This Week in Asia

The real reason a journalist's eye-roll captivated China

The ever-reliable eye-roll: a go-to sign for moments of exasperation, sarcasm or general "fed-upness". And while millions of them are rolled out every day, a deeper understanding of the facial expression's colourful lineage across Asia is far from commonplace. The eye-roll, along with its slightly more uninhibited cousin, the eye-pop, makes headlines regularly. Indeed, "eyes rolled" or "eye-popping" are cliches in the realm of political journalism. But in the physical world, a well-rehearsed eye-roll is a sight to behold.

Just last week, for example, a Chinese news reporter unleashed an epic eye-roll on another journalist during a staged interview at Beijing's Great Hall of the People. China Business News journalist Liang Xiangyi's dramatic, sweeping expression of exasperation at a tedious, toadying question to a government minister was replayed endlessly on social media as it went viral across the world. Beijing itself was moved to action, swiftly revoking the rogue eye-roller's accreditation.

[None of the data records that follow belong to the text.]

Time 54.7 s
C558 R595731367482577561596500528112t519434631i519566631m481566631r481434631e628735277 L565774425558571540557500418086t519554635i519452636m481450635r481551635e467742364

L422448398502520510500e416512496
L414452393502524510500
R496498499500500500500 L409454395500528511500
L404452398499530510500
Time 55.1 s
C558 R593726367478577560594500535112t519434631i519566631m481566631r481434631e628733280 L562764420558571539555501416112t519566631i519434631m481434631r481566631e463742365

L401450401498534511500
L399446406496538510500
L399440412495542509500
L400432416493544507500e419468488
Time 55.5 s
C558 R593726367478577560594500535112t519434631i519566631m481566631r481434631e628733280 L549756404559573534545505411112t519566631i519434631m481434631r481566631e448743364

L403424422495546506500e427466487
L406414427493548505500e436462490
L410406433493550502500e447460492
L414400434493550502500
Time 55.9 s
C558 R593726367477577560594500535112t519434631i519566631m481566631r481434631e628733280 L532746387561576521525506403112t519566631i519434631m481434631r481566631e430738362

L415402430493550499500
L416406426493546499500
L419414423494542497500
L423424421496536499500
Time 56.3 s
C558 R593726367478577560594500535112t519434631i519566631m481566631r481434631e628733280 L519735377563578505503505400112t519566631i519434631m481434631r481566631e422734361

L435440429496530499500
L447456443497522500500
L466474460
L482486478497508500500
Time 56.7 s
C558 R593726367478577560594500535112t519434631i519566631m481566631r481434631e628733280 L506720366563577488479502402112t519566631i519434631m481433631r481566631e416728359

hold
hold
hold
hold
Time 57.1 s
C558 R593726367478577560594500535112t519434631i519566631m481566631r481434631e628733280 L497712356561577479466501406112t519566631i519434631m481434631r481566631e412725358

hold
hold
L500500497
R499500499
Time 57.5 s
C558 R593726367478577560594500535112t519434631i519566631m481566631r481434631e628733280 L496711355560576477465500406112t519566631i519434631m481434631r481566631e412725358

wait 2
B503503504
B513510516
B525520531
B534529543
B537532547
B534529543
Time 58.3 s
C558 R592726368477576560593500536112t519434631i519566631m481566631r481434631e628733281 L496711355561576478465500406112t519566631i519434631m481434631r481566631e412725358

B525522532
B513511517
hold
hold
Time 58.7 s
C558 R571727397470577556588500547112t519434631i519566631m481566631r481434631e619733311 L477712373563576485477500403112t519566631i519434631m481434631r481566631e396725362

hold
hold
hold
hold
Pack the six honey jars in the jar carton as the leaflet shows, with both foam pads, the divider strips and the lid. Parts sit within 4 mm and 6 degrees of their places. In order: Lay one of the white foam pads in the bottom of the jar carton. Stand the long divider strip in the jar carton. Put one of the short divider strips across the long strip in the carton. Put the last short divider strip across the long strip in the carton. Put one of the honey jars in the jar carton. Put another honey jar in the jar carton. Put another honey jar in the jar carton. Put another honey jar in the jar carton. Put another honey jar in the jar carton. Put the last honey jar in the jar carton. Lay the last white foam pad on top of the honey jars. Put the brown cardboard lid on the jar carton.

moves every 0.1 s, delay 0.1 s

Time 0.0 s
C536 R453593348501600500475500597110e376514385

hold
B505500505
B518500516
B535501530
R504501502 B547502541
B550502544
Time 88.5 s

WATCH: Chinese reporter's epic eye-roll

So why all the hubbub over a moving eyeball?

To some extent, we are natural born eye-rollers - the action is a simple way of looking at things we are interested in, or looking away when we are not. But there are deeper meanings to the physical action that are taught, learned and perfected later in life.

Eye-rolls have had these deeper meanings since at least the 16th century, though in those days they meant something quite different. William Shakespeare used the expression in his 1594 poem The Rape of Lucrece to create a moment of heady passion and lust. Much later in Maurice Sendak's 1963 Where the Wild Things Are, the relishing beasts "roll their terrible eyes" at the prospect of devouring young Max.

Dating well beyond the years of Sendak's children's book or Shakespeare's poem is the intricate world of Indian classical arts. According to Jukka O. Miettinen, from the Theatre Academy of the University of the Arts Helsinki, the ancient Hindu Sanskrit text Natya Shastra, on performance art, dictates 108 karanas or basic dance units, four ways of standing, 32 movements of the feet and hips, nine neck movements, seven eyebrow wiggles, 36 gazes, and dozens of symbolic hand gestures.

Performers would train daily in eye movements such as the Alokita, in which performers roll their eyeballs in a circular pattern, or the Saachi, in which they force their irises to opposite corners.

Similar moves in Sri Lanka, influenced by South Indian dances, take things a little further. In the island nation's Kandyan dances, performers would roll their eyes so far back only the whites could be seen. According to Miettinen, this gave an impression of ecstasy or of being in a trance.

These Hindu dances largely told the dramatic stories of myth and legend and as the culture spread from the Indian subcontinent across Asia, so too did many of the same movements.

The Kebyar dance, one of the most embellished and spectacular in the culture's repertoire, is a dizzying display of eye rolls, jolts, pops and pauses. Meanwhile, the baris gede, or warrior dance, is a fearsome performance that conveys the fighters' moods in battle, from courage to fear and from doubt to determination.

"All the Peking Opera singers need to receive training in hand, eye, body movement, and steps [how to walk on stage]," he says.

"Normally they need years of training before they can perform in public.

"One typical example is that Mei Lanfang [one of the most famous Peking opera artists] trained his eye-rolling by raising a group of doves and following their movement in the sky to be agile and vivid in depicting the roles.

"I don't think anyone can perform without proper training in eye movement, so I'm sure even today they still need to go through the process - maybe not by watching doves, of course," he says.

Learning, understanding and using the aesthetic power of the eyes as a potent expressive form is a fulfilling element of Asian dance and culture, Cooper says. And contemporary choreographers in the region are still turning to these classical methods to get the mood across to audiences.

So while the journalist at last week's press briefing may have thought her eye-roll was little more than a momentary flutter, she was in fact channelling hundreds, if not thousands, of years of drama and performance in Asia.

It seems we, the audience, are still captivated.